16世紀の宗教戦争を、12世紀の十字軍戦争を髣髴とさせる戦争の数々を思えば、ホモサピエンスの歴史とともに古いが普遍的なテーマ、未解決なテーマである。紛争の種は尽きない。
タンスにゴン!
NISSANのゴーン氏が逮捕されました。社会構造が内部告発しやすくなった途端の大事件。逮捕直前まで自家用ジェット機で羽田空港着陸まではご本人も知らないうちに事は着々と運ばれていたわけですね。私もゴーン氏が関わる前の日産の広告の仕事に長く関わっていましたが、ゴーン氏就任後は全く仕事が無くなりました。ブッキングはすべて東京になりました。地方にお金を落とさないシステムに変わったのです。ゴーン氏に二度ばかり手紙を書いた事がありましたが音沙汰無しでした。きっとお気に入りの取り巻きが握りつぶしたのでしょう。経営不振の日産をV字回復させた功績は評価されていますが、その陰で泣いたリストラ労働者は数知れないと思います。工場閉鎖や店舗閉鎖や統合で,メーカー直系以外の地方のディーラーは大変だったと思います。

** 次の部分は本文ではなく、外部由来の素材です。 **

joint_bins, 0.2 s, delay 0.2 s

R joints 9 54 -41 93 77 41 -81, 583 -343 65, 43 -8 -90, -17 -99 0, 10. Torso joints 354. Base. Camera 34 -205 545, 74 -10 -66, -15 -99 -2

該当インタビューに答えた高齢な男性が「あんなことなら俺でもできる。リストラと閉鎖だからね。」と。独裁者はいつも最後は悲惨な目に遭いますね。これで日産のCEOは解任ですが、何とフランスのルノーでは解任を免れたようです。ルノーにとっては提携をそのままに現在の日産の利益が目的なのでしょう。一方、BMWが以前に業績不振のイギリスのローバー社を買収した際にローバーMINIを生産中止に持ち込もうとしたのですが、強いイギリスのユニオンの力(嫌がらせ)で復活したのです。BMWの条件はイギリスの伝統的デザインも重視しながらドイツで設計し、イギリスのローバー工場と労働者をそのままにノックダウン方式としました。MINIは実際には国籍不明のような車になりましたが、イギリス車として今も人気です。労働者無視の独裁的で贅沢な経営トップは内部告発の火種になりますね。これで彼も日本の経済界から葬られて、とうとうタンスにゴ~ンですね。
seto
マカロンから期待されるゴーンさん。ルノーはゴーンCEOで継続ですから、これからどうなるか。フランスの雇用アップで日産は現地に生産工場を作る構想ありますから(もうすでにあるか?)、ルノー経営(フランス経済)のために日産が利用されていたのでしょう。リストラなら誰でも出来る。今回の日産の会計はまたまた新日本会計事務所、東芝やするが銀行も同じ会計事務所。粉飾するならこの会計事務所ですね。日本最大の税理士や公認会計士を抱えてるところ。(デタラメやれ)と言われたら(はい、やります、ご主人様)。それが会計事務所。アメリカも会計事務所、日本よりひどいですよ。リーマンショック前後。法の抜け穴探しに奔走の悲しい日々の税理士集団。政権にゴマをする嘘の報告をする官僚に似ています。先日、フランス大使の講演を聞き、きょうはフランス文学者の記事。なんかフランスづいてますね。ゴーンさんの前の奥さんへのパワハラ疑惑を次に書きましょうか。そんなのはワイドショーに任せましょう。ただ、正しい報告書なら、あの金額でOKなのでしょう?投資家集団へ企業の嘘会計を公開して損した得したの世界ですね。私の周りで株取引している人いないのでどうでもよくて、車を作る・売る人たち・家族が心配ですね。
昔の少年。
昔、務めた工場の社長は穏やかな方でした。次期社長にと息子を専務にして自らの背中を見せていたのです。工員と同じナッパ服で事務所にいて、工場内を視察したりと真面目な経営者でした。中間利益が上がると、社員を一人一人事務所に呼び「金一封」を自分の手で渡し「ご苦労様でした」と労いの言葉をかけてくれました。社員寮も完備していて、工場内の食堂ではみんな仲良く
食事をしました。私は僅かな期間で辞めて、違う道を選びましたが、その後もその会社は成長しています。
seto
背広着る集団がビル街を闊歩しだすと世の中が変わってきたように思います。私は工場街出身なので労働服の集団に囲まれていました。弱い縦関係でした。顔の見えない人たちが会社を振り回し始めれると、異様な雰囲気、不信感増幅ですかね。フランス語を自由に話せる日産幹部、少なすぎではなかったかなあと外から見て思いました。